Background: In chicken, loss of TALPID3 results in non-functional cilia and short-rib polydactyly syndrome. This phenotype is caused by a frameshift mutation in the chicken ortholog of the human KIAA0586 gene, which encodes a novel coiled-coil domain protein essential for primary ciliogenesis, suggesting that KIAA0586 can be associated with ciliopathy in human beings.
Methods: In our patients with ciliopathy (http://www.clinicaltrials.gov: NCT00068224), we have collected extensive clinical and neuroimaging data from affected individuals, and performed whole exome sequencing on DNA from affected individuals and their parents. We analysed gene expression on fibroblast cell line, and determined the effect of gene mutation on ciliogenesis in cells derived from patients.
Results: We identified biallelic mutations in the human TALPID3 ortholog, KIAA0586, in six children with findings of overlapping Jeune and Joubert syndromes. Fibroblasts cultured from one of the patients with Jeune-Joubert syndrome exhibited more severe cilia defects than fibroblasts from patients with only Joubert syndrome; this difference was reflected in KIAA0586 RNA expression levels. Rescue of the cilia defect with full-length wild type KIAA0586 indicated a causal link between cilia formation and KIAA0586 function.

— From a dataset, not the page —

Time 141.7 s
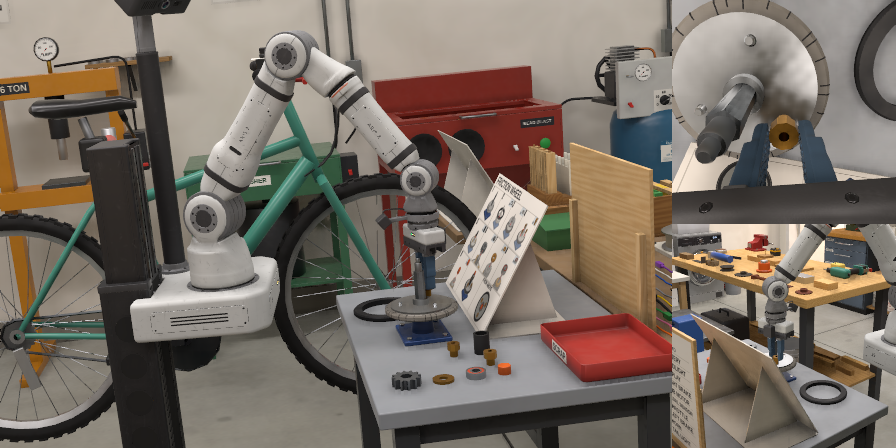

Conclusions: Our results show that biallelic deleterious mutations in KIAA0586 lead to Joubert syndrome with or without Jeune asphyxiating thoracic dystrophy. Furthermore, our results confirm that KIAA0586/TALPID3 is essential in cilia formation in human beings, expand the KIAA0586 phenotype to include features of Jeune syndrome and provide a pathogenetic connection between Joubert and Jeune syndromes, based on aberrant ciliogenesis.
Keywords: Clinical genetics; Developmental; ciliopathy; small thorax; whole exome sequencing.